В 871 году Германия, все более и более распадавшаяся изнутри, напрягла остаток своих сил для того, чтобы восстановить свое владычество над юго-западными славянами, над державой Велико-Моравской. Усилие это закончилось страшным поражением, которое придало славянской юго-западной державе совершенно новое значение, дало ей первенство в славянском мире, поставило ее в равное положение с целой Германией. А через шесть лет после великой победы славян под Велеградом Моравским, в 877 году, мы видели, что северо-западные племена славянские, на берегу Салы и Эльбы, довершили свое освобождение от немецкого владычества. Теперь оставалось только, чтобы они вступили в связь с центром славянской жизни, с державой славян прикарпатских. От Великой Моравии северо-западные славянские племена могли получить основания государственного порядка, зачатки которого, приносимые из Германии, к ним не прививались (нам известно, как неудачны были попытки учредить у бодричей единодержавие под покровительством императоров). Что еще важнее, от Великой Моравии северо-западные племена славянские могли получить зародыши христианства, проповеданного народными просветителями Кириллом и Мефодием. Из этих рук балтийские славяне не стали бы отвергать учение новой веры, как отвергали его, когда оно являлось к ним в сопровождении латинских молитв и политического подчинения немецкому государству, немецкому народу.
Действительно, Велико-Моравская держава начала уже простирать свое связующее и просветительное влияние на северо-запад до Эльбы. Чехия добровольно подчинилась верховной власти славянского государя, царствовавшего в Моравском Велеграде, славного до сих пор в народных поверьях Святополка; она добровольно приняла крещение из рук славянского апостола Мефодия (около 874 года). Вслед за Чехией и лабские сербы, ближайшие соседи балтийских славян и их союзники в последних войнах с Германией, вошли в состав нового славянского государства: они, которые еще так недавно платили дань немецким королям, стали платить ее теперь Святополку моравскому. До нас не дошло известий о том, как это произошло, хотя мы можем предполагать, что лабские сербы, находясь, по самому положению своему, в постоянной опасности от немцев, добровольно искали защиты и покровительства единоплеменного им, могущественного соперника Германии, государя моравского, по примеру чехов, своих соседей. Мы не знаем также, проникла ли к лабским сербам, вместе с политическим влиянием Моравии, проповедь Мефодия; но если позволено сделать предположение, при совершенном отсутствии современных данных, то мы готовы утверждать, что и к этому отдаленному племени принесены были, в краткую эпоху господства православной славянской проповеди в Моравии и Чехии, зачатки христианского учения. Этим и объясняется для нас, что в следующее время христианство, даже как оно предлагалось немецкими властями, духовными и светскими, уже не встречало у лабских сербов особенного сопротивления; они легко и охотно стали христианами; борьба их с немцами, в течение первой половины X столетия, велась за независимость, но не имела в себе того ожесточенного фанатизма, с каким соседи сербов, балтийские славяне, защищали, вместе со свободой, своих языческих богов. Скорому и легкому принятию христианства лабские сербы преимущественно обязаны были тем, что они избегли полного истребления, какому подверглись прибалтийские племена, и что хоть частица их края, некогда обширного, сохранила доныне славянский язык и славянскую народность.
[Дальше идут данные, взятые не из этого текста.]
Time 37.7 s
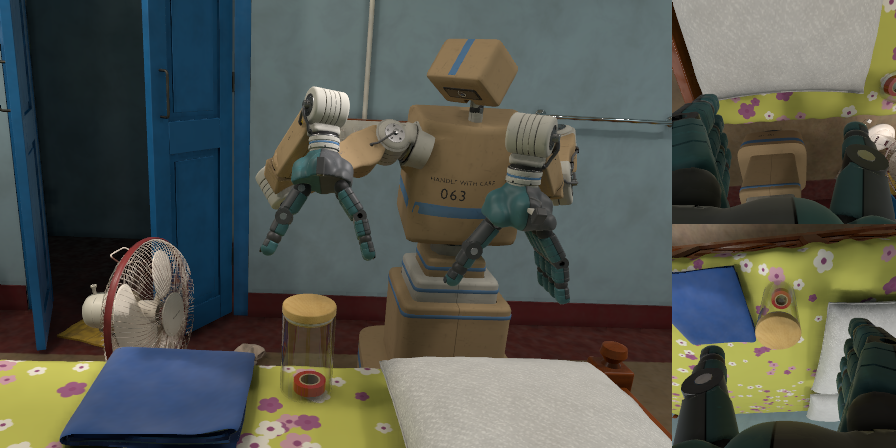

Если бы дано было время восточному христианству, проповеданному народными славянскими просветителями, окрепнуть в Моравии и Чехии и с тем вместе укорениться между лабскими сербами, то оно, без всякого сомнения, скоро подвинулось бы оттуда далее на север и овладело бы племенами балтийских ляхов, стодорянами, бодричами, велетами, поморянами, как оно начинало уже проникать к восточным ляхам у Вислы. История всех этих земель приняла бы другой оборот, южный берег Балтийского моря остался бы славянской землей. Общение между чехами и балтийскими ляхами существовало. Сын и преемник первого чешского христианского князя Боривоя, Вратислав, женился (в последних годах IX в.) на Драгомири, «родом из лютейшего народа Лютицкого, из земли, называвшейся Стодорскою». Она была матерью св. Вячеслава, знаменитого исповедника и мученика чешского, и Болеслава I, при котором Чешское государство достигло небывалого доселе могущества. Правда, Драгомирь не изменила характеру своего племени, сама была тверже камня, по выражению летописца, в языческом упорстве; она погубила своего родного сына Вячеслава за его ревность к христианству. Но при других условиях, общение между чехами и балтийскими ляхами могло бы продолжаться и принесло бы, рано или поздно, свои плоды; влияние чехов-христиан преодолело бы фанатизм поклонников Святовита; образ свирепой Драгомири, вероятно, сменился бы вскоре светлым образом другой женщины, подобной той Дубравке, которая из Чешской земли принесла христианство в Польшу.